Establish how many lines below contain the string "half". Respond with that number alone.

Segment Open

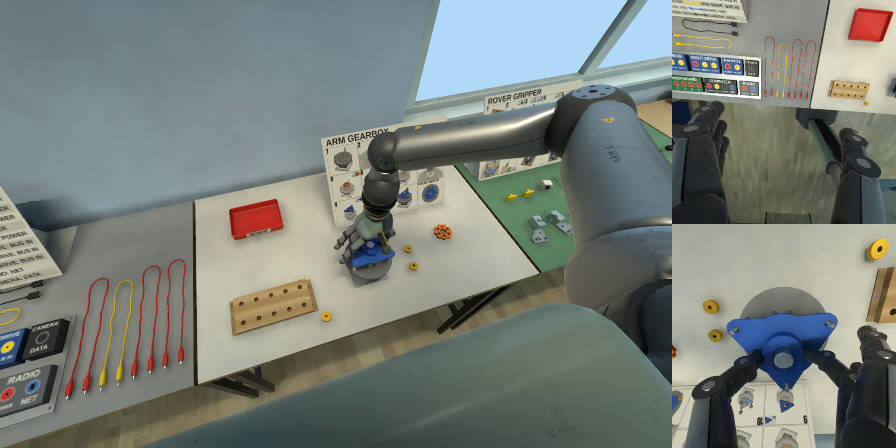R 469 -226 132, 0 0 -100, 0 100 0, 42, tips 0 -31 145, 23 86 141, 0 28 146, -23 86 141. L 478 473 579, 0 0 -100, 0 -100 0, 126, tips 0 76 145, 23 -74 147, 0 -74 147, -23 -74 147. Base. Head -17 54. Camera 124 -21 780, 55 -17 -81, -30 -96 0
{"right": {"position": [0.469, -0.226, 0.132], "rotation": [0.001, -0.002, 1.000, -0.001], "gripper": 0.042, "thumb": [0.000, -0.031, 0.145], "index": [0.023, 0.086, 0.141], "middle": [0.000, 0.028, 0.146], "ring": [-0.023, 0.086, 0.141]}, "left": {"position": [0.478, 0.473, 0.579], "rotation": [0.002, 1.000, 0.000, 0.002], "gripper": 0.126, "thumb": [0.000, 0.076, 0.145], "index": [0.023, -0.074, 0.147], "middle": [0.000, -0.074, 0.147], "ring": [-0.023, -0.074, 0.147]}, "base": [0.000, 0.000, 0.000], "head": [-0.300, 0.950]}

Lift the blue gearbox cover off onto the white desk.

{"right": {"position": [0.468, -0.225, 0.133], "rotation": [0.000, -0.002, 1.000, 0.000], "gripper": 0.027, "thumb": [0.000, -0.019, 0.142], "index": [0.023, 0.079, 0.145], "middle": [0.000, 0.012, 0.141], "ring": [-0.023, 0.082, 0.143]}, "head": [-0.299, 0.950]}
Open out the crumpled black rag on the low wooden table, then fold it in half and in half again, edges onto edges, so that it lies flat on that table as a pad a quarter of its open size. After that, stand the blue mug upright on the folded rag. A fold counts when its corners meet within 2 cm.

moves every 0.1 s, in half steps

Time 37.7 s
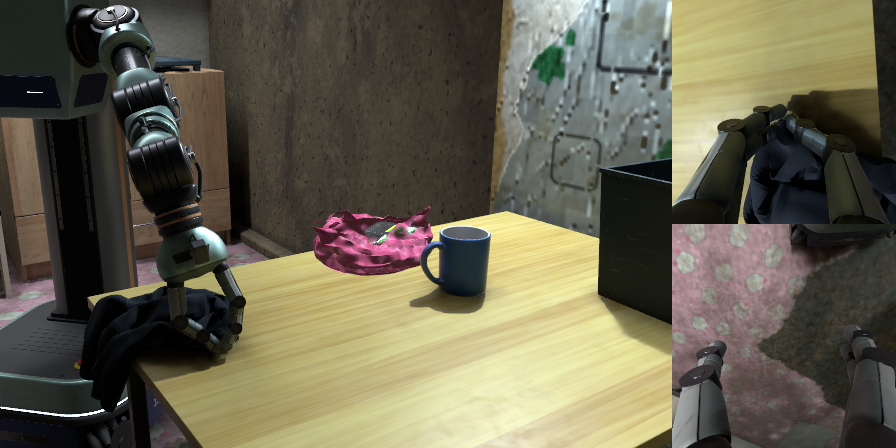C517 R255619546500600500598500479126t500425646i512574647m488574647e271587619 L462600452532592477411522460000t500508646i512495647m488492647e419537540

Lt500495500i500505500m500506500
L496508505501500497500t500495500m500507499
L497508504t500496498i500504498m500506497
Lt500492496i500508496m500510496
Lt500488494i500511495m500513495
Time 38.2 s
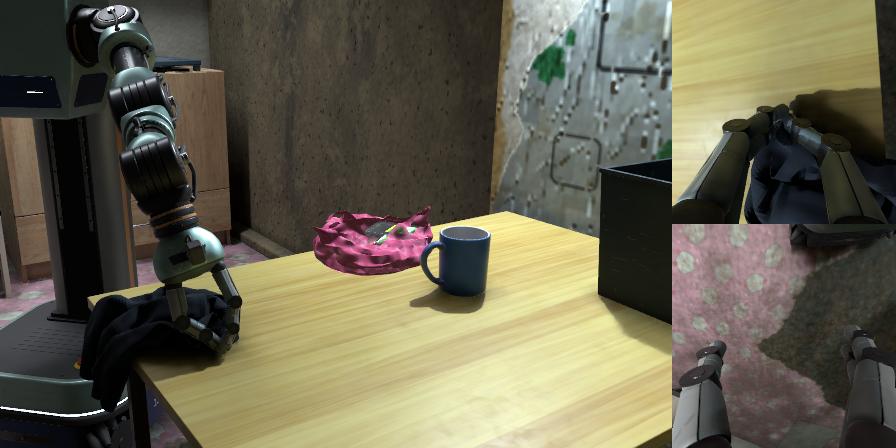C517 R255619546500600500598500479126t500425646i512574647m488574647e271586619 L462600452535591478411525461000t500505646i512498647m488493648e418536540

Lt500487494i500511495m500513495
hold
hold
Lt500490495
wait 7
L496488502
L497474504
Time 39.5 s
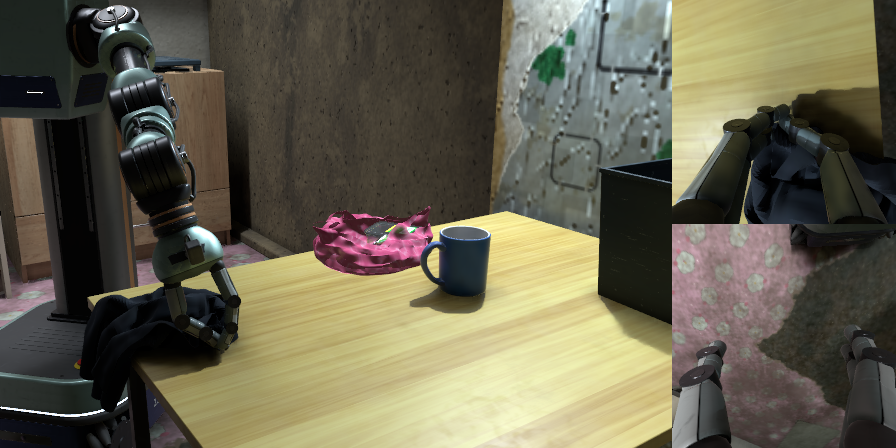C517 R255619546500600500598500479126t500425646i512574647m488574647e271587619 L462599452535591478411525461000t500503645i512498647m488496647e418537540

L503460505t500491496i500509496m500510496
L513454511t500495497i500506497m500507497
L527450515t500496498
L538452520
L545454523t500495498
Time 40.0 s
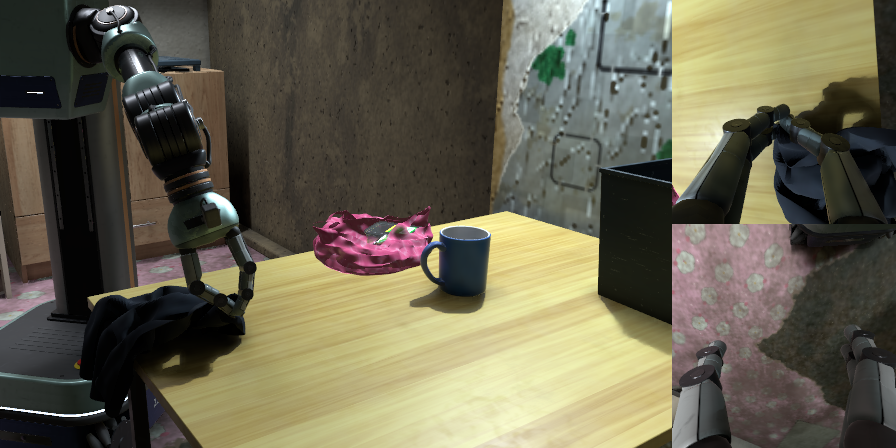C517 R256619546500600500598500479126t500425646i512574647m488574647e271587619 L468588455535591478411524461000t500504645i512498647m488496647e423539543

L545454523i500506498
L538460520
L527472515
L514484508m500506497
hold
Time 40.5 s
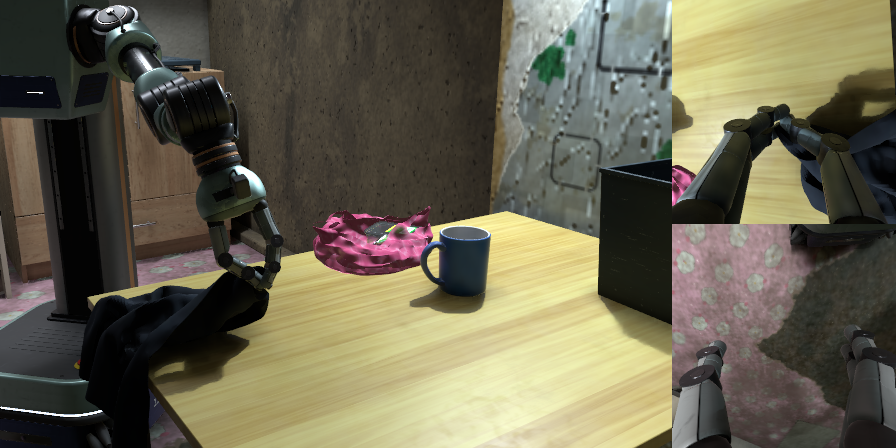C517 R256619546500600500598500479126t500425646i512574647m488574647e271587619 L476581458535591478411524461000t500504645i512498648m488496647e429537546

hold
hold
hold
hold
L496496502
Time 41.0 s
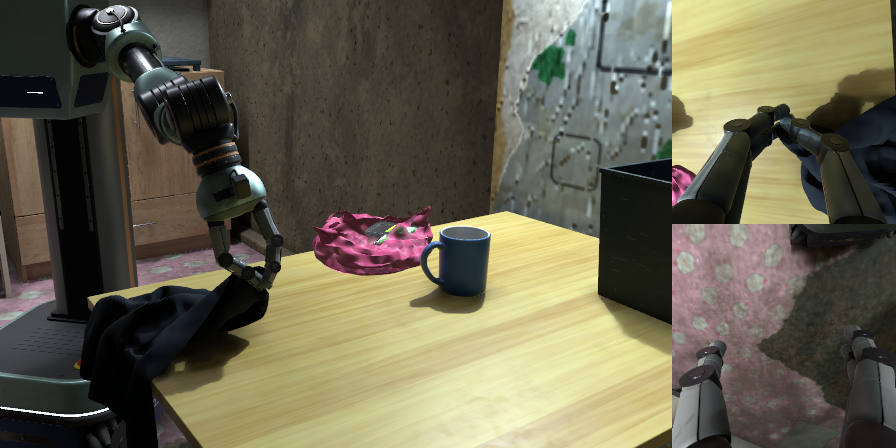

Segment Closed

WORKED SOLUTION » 2